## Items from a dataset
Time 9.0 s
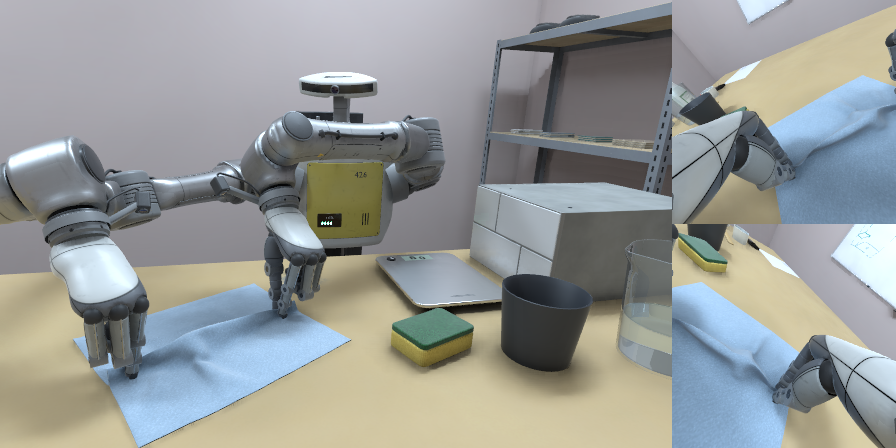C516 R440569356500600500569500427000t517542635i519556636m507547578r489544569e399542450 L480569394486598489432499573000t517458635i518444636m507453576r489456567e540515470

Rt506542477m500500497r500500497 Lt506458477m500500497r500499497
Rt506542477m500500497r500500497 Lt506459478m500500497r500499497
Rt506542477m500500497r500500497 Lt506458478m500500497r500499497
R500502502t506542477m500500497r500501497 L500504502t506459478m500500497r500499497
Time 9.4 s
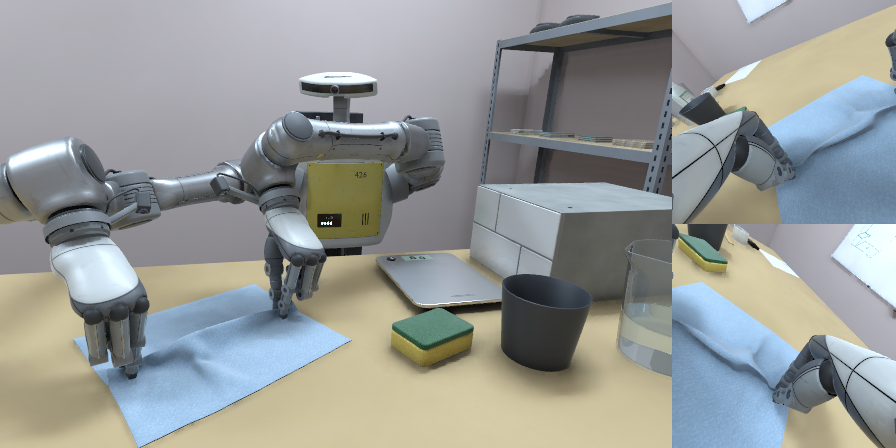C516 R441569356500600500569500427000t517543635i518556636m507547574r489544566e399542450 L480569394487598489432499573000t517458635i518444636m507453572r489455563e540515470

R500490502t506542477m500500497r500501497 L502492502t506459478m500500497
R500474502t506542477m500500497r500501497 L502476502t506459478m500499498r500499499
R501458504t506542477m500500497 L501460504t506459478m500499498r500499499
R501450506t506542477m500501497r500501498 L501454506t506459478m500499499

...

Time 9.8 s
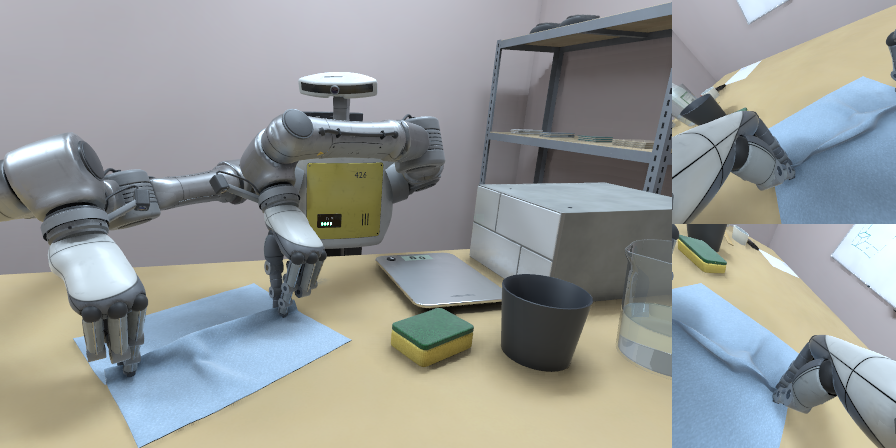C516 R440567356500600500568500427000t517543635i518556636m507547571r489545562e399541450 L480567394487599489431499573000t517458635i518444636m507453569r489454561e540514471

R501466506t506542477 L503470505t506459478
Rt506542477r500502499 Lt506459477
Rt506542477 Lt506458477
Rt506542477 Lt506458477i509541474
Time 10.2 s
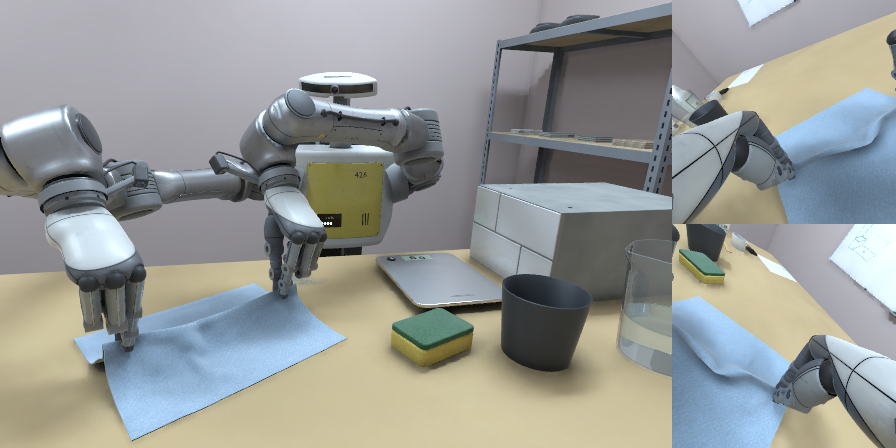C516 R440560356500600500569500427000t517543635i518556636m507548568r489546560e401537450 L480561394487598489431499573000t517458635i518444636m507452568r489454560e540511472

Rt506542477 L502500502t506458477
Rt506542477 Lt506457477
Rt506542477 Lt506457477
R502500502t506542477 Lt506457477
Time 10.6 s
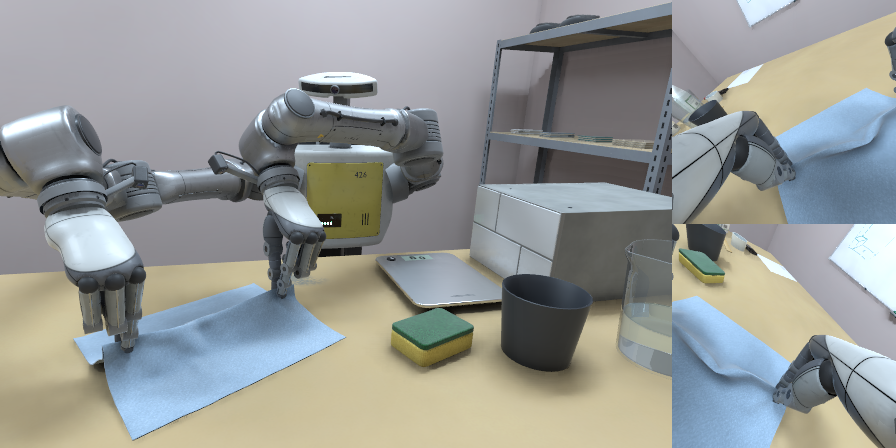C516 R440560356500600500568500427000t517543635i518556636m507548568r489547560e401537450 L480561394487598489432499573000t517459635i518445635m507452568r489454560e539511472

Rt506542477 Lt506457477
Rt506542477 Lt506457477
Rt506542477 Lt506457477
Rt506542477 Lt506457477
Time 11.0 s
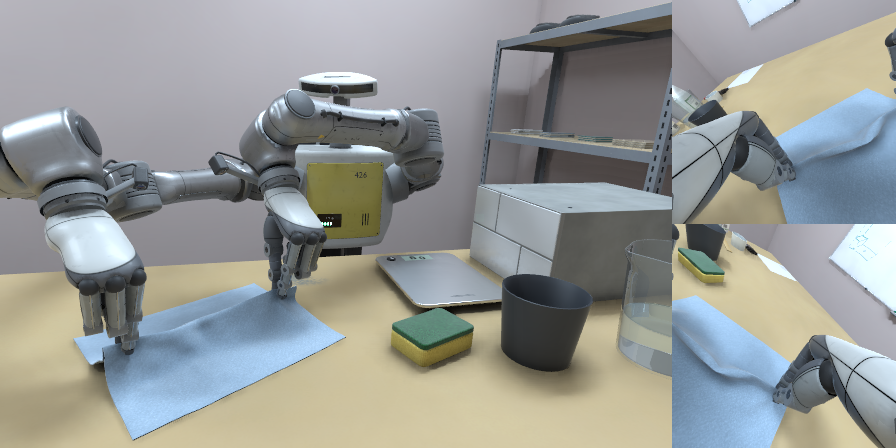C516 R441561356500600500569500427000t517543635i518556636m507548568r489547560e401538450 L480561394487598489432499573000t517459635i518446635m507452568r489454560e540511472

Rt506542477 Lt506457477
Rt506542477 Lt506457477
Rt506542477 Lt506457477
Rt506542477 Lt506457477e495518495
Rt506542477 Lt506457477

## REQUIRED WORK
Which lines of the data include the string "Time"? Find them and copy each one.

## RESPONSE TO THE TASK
Time 9.0 s
Time 9.4 s
Time 9.8 s
Time 10.2 s
Time 10.6 s
Time 11.0 s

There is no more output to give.